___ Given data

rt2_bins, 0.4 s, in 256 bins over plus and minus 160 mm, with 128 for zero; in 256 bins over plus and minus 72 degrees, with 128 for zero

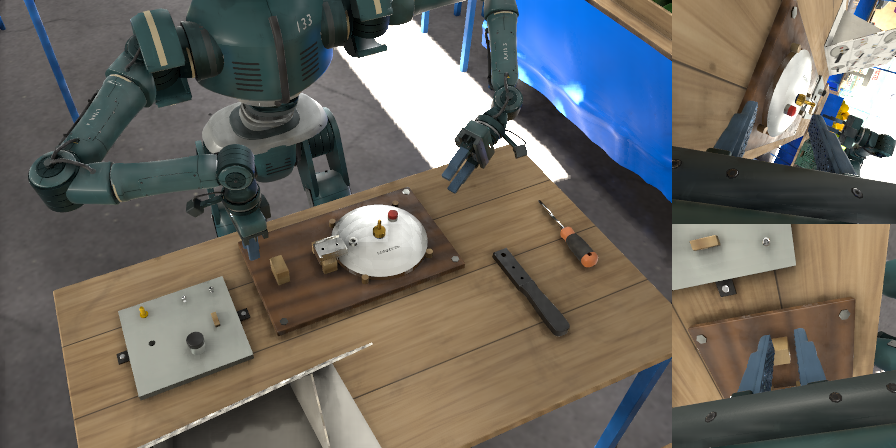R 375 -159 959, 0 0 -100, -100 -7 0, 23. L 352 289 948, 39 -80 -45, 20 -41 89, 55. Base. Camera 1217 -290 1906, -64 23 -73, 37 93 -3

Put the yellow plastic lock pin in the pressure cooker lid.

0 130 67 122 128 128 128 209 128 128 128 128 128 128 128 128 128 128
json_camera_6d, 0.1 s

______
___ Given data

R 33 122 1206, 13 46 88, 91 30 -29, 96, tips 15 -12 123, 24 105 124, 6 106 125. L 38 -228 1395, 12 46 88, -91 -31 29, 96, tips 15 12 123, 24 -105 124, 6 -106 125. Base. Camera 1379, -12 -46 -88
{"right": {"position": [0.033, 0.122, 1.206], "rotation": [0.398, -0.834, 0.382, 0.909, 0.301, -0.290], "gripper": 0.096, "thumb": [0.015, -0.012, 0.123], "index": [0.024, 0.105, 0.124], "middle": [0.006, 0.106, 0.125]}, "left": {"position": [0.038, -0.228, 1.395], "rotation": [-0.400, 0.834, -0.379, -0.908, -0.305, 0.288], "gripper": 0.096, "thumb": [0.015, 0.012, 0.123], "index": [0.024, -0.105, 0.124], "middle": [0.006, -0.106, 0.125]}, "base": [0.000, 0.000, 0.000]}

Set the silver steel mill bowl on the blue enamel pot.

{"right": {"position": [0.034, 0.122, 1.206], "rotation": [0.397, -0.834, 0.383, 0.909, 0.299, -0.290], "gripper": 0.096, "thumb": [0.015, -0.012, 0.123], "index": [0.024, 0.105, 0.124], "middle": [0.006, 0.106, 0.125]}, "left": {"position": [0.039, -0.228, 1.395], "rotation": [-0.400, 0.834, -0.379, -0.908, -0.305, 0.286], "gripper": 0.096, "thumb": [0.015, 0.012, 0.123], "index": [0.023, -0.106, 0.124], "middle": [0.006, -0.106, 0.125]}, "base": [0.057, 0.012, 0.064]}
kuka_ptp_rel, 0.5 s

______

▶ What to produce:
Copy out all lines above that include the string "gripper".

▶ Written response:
{"right": {"position": [0.033, 0.122, 1.206], "rotation": [0.398, -0.834, 0.382, 0.909, 0.301, -0.290], "gripper": 0.096, "thumb": [0.015, -0.012, 0.123], "index": [0.024, 0.105, 0.124], "middle": [0.006, 0.106, 0.125]}, "left": {"position": [0.038, -0.228, 1.395], "rotation": [-0.400, 0.834, -0.379, -0.908, -0.305, 0.288], "gripper": 0.096, "thumb": [0.015, 0.012, 0.123], "index": [0.024, -0.105, 0.124], "middle": [0.006, -0.106, 0.125]}, "base": [0.000, 0.000, 0.000]}
{"right": {"position": [0.034, 0.122, 1.206], "rotation": [0.397, -0.834, 0.383, 0.909, 0.299, -0.290], "gripper": 0.096, "thumb": [0.015, -0.012, 0.123], "index": [0.024, 0.105, 0.124], "middle": [0.006, 0.106, 0.125]}, "left": {"position": [0.039, -0.228, 1.395], "rotation": [-0.400, 0.834, -0.379, -0.908, -0.305, 0.286], "gripper": 0.096, "thumb": [0.015, 0.012, 0.123], "index": [0.023, -0.106, 0.124], "middle": [0.006, -0.106, 0.125]}, "base": [0.057, 0.012, 0.064]}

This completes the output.